Convolutional versus Dense Neural Networks: Comparing the Two Neural Networks Performance in Predicting Building Operational Energy Use Based on the Building Shape
This work addresses the problem of efficiently predicting building energy performance for designers and engineers, but it is incremental as it compares existing methods on a specific dataset.
The paper compared Dense Neural Networks (DNN) and Convolutional Neural Networks (CNN) for predicting building operational energy use based on shape, finding that DNN outperformed CNN in performance, simplicity, and computation time, while CNN offered benefits for design communication using architectural graphics.
A building self-shading shape impacts substantially on the amount of direct sunlight received by the building and contributes significantly to building operational energy use, in addition to other major contributing variables, such as materials and window-to-wall ratios.

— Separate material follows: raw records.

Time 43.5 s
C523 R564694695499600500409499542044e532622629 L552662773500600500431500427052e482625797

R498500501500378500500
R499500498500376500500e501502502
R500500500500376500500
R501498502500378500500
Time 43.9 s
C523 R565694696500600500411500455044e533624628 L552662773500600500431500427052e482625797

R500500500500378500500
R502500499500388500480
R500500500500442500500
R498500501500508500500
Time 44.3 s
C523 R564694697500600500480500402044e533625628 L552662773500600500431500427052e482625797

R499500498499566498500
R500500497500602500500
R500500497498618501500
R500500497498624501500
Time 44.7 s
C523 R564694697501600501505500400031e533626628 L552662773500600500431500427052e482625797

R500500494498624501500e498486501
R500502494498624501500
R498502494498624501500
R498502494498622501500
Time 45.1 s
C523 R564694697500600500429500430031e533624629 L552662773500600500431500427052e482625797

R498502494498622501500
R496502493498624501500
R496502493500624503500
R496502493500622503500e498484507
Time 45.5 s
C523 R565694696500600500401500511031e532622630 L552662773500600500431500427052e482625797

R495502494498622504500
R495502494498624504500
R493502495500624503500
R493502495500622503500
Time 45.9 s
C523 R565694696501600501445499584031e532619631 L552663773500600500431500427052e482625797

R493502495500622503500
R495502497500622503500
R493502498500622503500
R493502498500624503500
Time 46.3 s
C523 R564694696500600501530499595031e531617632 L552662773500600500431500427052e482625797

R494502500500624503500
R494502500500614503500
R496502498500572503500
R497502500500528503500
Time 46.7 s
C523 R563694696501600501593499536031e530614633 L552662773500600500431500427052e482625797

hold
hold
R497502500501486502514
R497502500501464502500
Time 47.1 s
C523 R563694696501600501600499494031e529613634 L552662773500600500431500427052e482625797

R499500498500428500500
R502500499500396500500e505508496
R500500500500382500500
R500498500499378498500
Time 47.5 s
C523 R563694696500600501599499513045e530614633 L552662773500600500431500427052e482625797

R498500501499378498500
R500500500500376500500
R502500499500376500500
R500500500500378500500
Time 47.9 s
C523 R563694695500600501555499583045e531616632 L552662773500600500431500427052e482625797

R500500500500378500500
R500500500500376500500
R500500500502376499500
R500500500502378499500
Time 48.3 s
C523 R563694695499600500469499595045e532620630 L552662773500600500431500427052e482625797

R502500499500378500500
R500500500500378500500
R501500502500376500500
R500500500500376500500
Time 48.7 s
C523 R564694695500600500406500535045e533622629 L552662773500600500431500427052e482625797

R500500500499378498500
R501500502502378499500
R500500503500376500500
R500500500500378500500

Deep Learning has the potential to assist designers and engineers by efficiently predicting building energy performance. This paper assesses the applicability of two different neural networks structures, Dense Neural Network (DNN) and Convolutional Neural Network (CNN), for predicting building operational energy use with respect to building shape. The comparison between the two neural networks shows that the DNN model surpasses the CNN model in performance, simplicity, and computation time. However, image-based CNN has the benefit of utilizing architectural graphics that facilitates design communication.